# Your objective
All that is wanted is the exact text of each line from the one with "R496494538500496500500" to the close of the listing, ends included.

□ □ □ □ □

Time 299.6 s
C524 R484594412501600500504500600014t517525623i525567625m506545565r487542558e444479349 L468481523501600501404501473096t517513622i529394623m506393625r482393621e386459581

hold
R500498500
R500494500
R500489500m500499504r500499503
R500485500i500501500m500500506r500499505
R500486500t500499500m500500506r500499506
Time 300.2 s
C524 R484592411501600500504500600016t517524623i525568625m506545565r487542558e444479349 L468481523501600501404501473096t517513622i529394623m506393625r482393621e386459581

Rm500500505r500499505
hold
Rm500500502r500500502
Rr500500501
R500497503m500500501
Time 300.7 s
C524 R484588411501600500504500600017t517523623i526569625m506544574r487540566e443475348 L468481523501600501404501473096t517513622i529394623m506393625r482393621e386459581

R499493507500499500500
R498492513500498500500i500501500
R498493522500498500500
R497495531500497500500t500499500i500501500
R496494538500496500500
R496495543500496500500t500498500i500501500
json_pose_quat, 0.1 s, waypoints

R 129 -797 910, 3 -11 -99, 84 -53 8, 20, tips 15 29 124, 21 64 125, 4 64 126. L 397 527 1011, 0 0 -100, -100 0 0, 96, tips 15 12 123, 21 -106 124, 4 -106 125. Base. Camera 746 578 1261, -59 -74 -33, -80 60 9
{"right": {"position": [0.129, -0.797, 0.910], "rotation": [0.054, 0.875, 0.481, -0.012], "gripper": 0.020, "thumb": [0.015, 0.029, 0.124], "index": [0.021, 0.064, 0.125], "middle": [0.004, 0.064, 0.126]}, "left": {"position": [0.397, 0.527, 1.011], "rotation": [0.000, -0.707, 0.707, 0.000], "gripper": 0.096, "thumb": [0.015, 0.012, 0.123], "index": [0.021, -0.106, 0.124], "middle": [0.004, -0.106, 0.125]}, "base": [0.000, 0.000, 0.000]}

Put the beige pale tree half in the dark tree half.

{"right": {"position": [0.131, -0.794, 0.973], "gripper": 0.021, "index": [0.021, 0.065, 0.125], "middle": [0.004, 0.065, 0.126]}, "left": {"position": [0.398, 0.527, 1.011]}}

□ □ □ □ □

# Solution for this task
R496494538500496500500
R496495543500496500500t500498500i500501500
json_pose_quat, 0.1 s, waypoints

R 129 -797 910, 3 -11 -99, 84 -53 8, 20, tips 15 29 124, 21 64 125, 4 64 126. L 397 527 1011, 0 0 -100, -100 0 0, 96, tips 15 12 123, 21 -106 124, 4 -106 125. Base. Camera 746 578 1261, -59 -74 -33, -80 60 9
{"right": {"position": [0.129, -0.797, 0.910], "rotation": [0.054, 0.875, 0.481, -0.012], "gripper": 0.020, "thumb": [0.015, 0.029, 0.124], "index": [0.021, 0.064, 0.125], "middle": [0.004, 0.064, 0.126]}, "left": {"position": [0.397, 0.527, 1.011], "rotation": [0.000, -0.707, 0.707, 0.000], "gripper": 0.096, "thumb": [0.015, 0.012, 0.123], "index": [0.021, -0.106, 0.124], "middle": [0.004, -0.106, 0.125]}, "base": [0.000, 0.000, 0.000]}

Put the beige pale tree half in the dark tree half.

{"right": {"position": [0.131, -0.794, 0.973], "gripper": 0.021, "index": [0.021, 0.065, 0.125], "middle": [0.004, 0.065, 0.126]}, "left": {"position": [0.398, 0.527, 1.011]}}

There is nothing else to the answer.